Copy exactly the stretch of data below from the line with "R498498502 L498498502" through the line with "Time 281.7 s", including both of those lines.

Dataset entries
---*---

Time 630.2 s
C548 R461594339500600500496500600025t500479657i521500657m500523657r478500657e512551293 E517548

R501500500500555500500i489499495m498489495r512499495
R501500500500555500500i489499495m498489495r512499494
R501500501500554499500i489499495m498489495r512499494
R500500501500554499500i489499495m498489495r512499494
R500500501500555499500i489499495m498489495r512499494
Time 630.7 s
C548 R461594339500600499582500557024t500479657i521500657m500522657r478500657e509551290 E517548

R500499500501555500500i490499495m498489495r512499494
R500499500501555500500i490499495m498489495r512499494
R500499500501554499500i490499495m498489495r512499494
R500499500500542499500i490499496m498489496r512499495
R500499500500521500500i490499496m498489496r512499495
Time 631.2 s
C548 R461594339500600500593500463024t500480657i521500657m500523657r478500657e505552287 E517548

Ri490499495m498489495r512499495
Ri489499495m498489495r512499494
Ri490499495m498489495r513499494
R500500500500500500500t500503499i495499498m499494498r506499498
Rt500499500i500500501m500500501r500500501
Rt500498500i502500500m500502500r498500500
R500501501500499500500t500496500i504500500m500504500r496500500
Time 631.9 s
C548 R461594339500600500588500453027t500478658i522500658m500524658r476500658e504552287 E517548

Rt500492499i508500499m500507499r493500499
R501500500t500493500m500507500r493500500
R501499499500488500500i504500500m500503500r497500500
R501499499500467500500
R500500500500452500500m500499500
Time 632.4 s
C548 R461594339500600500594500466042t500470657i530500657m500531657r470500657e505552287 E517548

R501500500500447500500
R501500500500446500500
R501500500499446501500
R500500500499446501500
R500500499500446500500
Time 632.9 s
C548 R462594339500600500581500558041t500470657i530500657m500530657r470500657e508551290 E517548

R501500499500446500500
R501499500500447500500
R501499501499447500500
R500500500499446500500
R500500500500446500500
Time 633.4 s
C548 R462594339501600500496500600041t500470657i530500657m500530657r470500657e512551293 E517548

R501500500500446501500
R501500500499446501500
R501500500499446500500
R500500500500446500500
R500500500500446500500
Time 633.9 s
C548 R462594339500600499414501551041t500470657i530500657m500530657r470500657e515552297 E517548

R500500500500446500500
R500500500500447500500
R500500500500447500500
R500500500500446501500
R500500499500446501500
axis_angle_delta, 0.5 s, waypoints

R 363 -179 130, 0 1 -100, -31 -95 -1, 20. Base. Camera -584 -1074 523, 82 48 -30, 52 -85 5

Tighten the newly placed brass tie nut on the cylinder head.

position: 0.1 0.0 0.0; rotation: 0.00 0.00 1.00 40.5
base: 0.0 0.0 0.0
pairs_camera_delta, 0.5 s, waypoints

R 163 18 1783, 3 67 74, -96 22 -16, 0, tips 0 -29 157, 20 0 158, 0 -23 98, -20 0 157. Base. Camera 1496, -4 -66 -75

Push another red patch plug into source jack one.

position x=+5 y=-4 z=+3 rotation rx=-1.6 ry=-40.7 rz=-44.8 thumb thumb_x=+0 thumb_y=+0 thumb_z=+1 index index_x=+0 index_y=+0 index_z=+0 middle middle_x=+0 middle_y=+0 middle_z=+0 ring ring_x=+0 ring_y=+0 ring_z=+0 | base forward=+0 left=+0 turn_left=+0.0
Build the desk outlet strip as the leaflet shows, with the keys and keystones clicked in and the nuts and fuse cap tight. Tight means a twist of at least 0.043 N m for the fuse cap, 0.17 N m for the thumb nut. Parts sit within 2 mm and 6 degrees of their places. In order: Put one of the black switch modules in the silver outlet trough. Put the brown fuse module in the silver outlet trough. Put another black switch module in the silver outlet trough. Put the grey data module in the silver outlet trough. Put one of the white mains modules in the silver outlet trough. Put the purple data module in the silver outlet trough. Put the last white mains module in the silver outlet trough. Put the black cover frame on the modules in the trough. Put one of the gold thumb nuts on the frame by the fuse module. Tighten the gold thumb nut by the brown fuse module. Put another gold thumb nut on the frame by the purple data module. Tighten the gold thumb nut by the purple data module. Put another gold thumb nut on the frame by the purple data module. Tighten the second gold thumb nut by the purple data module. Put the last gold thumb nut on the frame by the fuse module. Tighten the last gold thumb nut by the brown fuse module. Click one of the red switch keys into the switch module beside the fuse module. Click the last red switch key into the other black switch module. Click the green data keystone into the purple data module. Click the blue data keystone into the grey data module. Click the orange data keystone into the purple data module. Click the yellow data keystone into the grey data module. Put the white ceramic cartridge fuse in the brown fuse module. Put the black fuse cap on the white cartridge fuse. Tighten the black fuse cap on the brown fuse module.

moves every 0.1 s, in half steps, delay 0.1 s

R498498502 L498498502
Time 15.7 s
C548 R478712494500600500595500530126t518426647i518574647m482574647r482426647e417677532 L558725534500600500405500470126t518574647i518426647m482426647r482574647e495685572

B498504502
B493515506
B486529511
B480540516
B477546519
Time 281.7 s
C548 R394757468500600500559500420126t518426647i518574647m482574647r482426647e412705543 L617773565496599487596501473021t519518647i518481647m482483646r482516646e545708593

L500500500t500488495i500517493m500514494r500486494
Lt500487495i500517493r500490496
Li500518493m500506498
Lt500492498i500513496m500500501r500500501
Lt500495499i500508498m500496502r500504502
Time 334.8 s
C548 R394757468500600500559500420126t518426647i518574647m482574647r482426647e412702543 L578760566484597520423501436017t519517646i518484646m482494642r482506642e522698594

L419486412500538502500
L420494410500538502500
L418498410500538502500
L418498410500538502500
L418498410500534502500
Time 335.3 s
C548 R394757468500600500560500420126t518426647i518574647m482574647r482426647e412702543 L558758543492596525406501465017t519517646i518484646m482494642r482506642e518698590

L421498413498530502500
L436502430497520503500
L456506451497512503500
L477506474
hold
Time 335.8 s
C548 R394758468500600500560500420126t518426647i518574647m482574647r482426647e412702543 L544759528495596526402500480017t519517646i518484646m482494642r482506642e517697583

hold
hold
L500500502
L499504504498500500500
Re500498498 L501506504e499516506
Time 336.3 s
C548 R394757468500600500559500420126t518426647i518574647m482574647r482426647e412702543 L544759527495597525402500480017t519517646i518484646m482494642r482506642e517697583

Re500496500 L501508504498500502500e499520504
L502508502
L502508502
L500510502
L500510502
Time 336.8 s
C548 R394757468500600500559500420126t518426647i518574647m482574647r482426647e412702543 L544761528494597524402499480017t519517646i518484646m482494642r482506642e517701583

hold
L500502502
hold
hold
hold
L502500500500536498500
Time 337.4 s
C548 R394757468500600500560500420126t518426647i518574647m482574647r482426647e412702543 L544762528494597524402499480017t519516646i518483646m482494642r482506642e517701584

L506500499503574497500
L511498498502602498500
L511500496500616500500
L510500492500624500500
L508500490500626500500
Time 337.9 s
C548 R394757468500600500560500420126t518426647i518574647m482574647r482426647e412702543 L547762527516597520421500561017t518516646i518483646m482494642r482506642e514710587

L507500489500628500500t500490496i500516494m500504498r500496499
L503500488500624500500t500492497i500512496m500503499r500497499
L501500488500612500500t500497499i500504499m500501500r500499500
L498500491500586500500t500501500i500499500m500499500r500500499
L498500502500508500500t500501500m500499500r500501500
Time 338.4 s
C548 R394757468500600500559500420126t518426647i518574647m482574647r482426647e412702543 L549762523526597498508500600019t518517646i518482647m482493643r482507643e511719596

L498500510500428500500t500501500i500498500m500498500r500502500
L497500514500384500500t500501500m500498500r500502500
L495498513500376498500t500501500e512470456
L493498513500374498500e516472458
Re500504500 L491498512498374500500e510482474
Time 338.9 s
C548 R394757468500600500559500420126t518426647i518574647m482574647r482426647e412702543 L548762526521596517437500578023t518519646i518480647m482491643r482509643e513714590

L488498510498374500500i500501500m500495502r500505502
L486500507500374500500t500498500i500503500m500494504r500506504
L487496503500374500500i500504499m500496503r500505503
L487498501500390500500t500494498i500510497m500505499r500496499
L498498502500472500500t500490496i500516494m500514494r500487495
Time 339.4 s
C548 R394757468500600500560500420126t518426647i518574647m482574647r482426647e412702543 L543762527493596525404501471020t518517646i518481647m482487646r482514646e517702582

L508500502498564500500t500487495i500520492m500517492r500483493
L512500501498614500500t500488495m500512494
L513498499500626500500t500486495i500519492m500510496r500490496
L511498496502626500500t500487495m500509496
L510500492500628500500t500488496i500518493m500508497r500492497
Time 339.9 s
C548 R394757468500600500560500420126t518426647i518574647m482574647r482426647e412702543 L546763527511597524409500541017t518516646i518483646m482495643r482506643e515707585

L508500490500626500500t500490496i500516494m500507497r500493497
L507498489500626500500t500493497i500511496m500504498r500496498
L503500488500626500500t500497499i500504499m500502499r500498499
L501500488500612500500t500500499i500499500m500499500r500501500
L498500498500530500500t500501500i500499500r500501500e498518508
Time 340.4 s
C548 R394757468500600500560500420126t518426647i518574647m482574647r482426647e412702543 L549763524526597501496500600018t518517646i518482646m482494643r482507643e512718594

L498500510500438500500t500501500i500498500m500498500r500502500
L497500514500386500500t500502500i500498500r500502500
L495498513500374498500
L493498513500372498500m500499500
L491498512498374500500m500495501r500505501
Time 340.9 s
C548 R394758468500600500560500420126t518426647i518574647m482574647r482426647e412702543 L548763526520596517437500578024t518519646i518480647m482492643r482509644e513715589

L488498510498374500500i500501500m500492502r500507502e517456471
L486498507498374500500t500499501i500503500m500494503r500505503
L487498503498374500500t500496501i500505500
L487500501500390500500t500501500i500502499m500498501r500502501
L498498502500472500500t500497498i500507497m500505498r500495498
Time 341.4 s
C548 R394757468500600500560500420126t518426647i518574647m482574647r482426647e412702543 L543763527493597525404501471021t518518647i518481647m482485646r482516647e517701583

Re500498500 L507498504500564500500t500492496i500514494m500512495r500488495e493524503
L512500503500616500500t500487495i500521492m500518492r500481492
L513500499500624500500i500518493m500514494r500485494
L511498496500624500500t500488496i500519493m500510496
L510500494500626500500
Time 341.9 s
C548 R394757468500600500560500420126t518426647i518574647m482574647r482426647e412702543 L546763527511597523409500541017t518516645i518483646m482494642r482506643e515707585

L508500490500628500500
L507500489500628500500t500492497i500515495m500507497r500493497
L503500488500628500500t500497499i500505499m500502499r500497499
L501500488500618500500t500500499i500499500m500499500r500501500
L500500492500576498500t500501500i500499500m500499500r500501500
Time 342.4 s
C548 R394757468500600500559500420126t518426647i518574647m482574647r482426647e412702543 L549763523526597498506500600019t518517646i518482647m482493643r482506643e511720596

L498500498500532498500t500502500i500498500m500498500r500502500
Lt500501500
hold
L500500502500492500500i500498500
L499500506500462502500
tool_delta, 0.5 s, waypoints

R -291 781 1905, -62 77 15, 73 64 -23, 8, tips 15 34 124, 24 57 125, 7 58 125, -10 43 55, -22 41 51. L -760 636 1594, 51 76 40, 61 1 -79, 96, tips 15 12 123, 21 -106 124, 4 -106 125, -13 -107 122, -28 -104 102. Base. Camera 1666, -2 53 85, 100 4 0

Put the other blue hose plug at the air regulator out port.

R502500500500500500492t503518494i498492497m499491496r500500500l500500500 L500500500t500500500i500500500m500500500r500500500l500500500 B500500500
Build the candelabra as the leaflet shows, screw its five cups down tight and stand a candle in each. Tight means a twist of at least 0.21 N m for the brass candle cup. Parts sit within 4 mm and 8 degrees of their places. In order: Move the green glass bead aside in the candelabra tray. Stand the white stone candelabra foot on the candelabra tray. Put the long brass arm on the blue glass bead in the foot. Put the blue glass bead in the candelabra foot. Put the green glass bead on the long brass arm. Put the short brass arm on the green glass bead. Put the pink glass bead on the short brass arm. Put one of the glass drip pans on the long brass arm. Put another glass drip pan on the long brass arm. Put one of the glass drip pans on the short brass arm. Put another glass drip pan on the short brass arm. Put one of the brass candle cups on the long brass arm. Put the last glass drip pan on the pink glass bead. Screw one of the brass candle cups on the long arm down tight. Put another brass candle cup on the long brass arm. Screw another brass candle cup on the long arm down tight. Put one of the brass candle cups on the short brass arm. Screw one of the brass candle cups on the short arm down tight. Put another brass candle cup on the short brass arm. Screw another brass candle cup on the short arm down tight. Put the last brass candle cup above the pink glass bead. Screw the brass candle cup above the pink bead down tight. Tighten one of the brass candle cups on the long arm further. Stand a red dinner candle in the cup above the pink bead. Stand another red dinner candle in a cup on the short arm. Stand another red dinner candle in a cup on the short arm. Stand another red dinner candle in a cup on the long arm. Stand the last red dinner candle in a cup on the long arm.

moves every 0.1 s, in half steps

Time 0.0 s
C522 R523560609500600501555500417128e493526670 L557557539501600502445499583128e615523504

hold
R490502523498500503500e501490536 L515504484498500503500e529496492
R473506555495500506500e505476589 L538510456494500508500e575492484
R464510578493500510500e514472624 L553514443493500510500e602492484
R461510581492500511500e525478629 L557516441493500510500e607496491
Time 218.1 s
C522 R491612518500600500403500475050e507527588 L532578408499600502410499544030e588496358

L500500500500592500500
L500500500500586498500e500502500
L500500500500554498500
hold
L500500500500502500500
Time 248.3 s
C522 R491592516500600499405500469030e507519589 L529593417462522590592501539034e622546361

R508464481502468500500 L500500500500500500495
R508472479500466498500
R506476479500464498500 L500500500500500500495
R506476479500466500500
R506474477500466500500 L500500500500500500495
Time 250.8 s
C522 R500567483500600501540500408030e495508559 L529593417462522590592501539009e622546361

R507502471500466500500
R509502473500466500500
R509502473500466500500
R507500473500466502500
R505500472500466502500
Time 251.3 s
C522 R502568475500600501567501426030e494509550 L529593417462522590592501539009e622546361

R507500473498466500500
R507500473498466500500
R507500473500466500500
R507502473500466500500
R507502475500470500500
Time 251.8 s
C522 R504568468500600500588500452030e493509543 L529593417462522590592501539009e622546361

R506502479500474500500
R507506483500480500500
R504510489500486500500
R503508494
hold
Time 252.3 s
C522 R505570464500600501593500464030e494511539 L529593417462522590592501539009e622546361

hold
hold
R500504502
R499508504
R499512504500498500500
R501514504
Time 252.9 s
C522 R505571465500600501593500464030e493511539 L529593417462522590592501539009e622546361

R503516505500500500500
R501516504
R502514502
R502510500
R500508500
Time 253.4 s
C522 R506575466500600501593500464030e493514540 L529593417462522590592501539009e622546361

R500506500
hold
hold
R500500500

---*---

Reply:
R498498502 L498498502
Time 15.7 s
C548 R478712494500600500595500530126t518426647i518574647m482574647r482426647e417677532 L558725534500600500405500470126t518574647i518426647m482426647r482574647e495685572

B498504502
B493515506
B486529511
B480540516
B477546519
Time 281.7 s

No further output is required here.